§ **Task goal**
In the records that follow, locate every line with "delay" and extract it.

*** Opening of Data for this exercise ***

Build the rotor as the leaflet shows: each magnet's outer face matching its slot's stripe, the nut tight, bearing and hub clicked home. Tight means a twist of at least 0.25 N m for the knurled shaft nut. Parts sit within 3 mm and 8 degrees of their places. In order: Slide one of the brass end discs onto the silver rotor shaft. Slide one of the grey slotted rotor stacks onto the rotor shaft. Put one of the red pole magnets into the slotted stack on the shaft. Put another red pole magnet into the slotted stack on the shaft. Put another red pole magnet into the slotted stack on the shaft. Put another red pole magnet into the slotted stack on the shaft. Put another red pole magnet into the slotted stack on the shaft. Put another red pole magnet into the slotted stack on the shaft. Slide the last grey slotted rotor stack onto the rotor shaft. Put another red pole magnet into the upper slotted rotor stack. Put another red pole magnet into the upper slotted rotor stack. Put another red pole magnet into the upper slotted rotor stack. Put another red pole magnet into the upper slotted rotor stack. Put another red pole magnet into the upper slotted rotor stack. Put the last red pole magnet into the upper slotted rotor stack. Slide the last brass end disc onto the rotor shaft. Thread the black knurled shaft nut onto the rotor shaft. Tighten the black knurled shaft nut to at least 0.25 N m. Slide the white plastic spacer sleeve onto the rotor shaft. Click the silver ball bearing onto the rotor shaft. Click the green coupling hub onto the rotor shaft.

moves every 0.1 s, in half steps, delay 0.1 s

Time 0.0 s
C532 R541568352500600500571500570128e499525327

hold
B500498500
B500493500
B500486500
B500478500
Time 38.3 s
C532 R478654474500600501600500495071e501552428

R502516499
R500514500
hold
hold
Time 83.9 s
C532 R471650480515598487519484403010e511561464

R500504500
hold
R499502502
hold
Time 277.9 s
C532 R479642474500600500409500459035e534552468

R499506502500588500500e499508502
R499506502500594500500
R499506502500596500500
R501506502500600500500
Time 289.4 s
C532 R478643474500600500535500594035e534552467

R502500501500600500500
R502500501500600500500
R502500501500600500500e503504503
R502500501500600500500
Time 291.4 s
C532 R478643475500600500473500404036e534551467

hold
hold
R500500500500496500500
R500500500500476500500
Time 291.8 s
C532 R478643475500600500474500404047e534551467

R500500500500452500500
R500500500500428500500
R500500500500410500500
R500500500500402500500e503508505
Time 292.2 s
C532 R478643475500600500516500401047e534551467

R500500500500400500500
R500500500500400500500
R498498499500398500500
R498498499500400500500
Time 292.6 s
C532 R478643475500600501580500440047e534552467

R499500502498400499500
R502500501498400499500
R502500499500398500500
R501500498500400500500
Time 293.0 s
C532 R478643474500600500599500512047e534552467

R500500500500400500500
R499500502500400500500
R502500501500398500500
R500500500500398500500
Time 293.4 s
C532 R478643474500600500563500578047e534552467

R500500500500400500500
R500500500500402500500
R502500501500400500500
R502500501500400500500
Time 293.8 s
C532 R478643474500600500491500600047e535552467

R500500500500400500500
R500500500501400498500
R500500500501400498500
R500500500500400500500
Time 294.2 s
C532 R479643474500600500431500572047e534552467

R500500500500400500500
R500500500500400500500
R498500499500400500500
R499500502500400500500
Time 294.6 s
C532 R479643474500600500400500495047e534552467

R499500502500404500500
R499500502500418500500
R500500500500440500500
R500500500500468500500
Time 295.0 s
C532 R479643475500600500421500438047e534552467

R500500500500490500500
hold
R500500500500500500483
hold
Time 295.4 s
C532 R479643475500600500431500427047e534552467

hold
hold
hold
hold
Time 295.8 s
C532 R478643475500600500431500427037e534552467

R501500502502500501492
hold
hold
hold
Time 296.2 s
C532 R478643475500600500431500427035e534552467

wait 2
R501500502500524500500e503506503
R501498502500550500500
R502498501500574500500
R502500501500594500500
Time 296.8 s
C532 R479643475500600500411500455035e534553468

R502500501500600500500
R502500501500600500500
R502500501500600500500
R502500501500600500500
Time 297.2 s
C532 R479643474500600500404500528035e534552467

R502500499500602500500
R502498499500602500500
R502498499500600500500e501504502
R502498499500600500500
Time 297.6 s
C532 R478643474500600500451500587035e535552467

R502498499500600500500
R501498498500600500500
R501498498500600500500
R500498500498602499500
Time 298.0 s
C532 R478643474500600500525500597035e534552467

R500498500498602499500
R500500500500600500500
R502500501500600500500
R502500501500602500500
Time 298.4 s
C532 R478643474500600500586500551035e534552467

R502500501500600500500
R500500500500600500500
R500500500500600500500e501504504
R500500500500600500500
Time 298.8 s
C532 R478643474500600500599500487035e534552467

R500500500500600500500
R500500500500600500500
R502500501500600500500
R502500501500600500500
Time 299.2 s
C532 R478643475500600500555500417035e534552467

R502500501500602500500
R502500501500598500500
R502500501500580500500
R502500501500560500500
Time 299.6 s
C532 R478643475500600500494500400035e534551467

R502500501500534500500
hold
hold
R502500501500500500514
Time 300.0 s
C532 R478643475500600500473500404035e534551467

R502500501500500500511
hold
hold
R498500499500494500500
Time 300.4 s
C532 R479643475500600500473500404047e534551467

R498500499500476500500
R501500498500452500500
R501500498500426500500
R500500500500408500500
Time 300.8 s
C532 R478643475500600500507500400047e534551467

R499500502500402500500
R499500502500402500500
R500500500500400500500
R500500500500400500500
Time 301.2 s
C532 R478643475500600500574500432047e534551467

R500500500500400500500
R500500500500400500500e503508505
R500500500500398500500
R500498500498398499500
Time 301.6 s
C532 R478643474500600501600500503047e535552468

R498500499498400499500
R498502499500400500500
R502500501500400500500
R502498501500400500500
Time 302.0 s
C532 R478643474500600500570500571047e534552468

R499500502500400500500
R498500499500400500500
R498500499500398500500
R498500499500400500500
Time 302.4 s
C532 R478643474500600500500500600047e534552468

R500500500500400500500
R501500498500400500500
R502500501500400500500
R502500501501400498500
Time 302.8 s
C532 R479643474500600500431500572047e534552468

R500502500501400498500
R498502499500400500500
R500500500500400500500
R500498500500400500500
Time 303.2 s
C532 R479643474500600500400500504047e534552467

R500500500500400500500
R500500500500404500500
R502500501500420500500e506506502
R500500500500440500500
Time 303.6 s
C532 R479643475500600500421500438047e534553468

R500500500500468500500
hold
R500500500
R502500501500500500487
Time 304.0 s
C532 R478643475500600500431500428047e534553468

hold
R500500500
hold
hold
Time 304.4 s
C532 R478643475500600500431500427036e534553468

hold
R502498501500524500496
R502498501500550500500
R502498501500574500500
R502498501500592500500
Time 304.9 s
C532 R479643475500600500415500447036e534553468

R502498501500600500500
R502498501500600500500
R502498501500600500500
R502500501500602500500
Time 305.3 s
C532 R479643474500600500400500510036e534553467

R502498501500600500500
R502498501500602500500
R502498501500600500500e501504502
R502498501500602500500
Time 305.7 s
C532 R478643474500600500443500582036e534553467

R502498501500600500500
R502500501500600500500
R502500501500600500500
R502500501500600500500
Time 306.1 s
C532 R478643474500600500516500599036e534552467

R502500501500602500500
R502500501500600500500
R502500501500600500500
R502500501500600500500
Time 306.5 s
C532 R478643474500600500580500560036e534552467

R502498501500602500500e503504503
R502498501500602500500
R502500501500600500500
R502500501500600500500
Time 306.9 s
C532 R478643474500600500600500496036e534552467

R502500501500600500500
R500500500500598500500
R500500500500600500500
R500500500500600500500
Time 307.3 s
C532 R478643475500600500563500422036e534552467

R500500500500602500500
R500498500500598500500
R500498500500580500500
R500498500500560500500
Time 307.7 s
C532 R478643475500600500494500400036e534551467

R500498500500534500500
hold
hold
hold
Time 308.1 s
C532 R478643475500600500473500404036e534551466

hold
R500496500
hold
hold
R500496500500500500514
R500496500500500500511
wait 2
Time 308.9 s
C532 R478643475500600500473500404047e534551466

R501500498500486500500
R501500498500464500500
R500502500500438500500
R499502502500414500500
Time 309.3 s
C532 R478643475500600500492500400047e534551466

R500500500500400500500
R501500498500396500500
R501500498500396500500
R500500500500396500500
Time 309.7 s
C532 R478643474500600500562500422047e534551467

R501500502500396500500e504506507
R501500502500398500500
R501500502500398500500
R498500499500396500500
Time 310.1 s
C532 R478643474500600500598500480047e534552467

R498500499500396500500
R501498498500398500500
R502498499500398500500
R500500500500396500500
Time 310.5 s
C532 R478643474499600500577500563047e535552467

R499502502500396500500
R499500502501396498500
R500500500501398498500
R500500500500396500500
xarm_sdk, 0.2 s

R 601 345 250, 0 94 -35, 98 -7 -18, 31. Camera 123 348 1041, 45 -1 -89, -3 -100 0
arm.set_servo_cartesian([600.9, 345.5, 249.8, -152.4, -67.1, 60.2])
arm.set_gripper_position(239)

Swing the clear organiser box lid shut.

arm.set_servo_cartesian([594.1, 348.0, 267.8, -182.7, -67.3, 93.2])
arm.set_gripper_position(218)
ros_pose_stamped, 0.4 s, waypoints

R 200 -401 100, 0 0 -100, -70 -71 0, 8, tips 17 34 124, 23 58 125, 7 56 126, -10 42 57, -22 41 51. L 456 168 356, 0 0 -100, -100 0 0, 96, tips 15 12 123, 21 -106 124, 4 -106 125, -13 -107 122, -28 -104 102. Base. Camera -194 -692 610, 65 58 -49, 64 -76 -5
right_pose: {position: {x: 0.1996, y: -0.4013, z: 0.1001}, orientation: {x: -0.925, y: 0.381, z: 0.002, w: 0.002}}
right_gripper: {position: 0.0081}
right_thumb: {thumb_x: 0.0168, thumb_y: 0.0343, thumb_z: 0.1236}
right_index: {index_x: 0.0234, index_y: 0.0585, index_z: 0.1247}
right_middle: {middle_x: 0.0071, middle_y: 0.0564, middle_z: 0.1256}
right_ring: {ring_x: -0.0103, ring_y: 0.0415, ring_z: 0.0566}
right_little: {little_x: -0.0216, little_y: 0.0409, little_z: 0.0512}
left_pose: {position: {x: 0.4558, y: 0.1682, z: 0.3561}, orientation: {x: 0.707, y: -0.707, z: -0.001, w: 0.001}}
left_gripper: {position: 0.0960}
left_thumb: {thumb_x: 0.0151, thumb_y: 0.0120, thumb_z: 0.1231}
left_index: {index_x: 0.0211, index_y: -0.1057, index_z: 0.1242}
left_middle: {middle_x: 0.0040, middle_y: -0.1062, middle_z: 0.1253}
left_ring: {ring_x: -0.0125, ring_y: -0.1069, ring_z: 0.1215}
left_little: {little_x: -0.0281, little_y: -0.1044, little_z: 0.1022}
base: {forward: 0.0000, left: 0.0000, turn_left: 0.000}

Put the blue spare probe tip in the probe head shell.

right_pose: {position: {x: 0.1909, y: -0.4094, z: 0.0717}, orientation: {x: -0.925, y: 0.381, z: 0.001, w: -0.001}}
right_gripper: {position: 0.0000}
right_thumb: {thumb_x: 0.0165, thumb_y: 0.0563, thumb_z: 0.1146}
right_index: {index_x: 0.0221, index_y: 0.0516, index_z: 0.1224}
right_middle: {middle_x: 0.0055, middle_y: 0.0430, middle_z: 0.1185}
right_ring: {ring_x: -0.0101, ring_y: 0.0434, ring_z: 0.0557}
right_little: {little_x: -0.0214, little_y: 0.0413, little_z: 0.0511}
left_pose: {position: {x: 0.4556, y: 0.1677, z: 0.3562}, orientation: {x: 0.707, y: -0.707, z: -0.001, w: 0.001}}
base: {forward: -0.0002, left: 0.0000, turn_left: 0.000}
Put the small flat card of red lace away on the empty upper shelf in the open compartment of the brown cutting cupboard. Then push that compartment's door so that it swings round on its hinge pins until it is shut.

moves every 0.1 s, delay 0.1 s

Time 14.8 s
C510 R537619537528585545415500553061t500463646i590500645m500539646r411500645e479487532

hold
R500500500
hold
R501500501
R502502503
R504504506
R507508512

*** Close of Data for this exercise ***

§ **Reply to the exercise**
moves every 0.1 s, in half steps, delay 0.1 s
moves every 0.1 s, delay 0.1 s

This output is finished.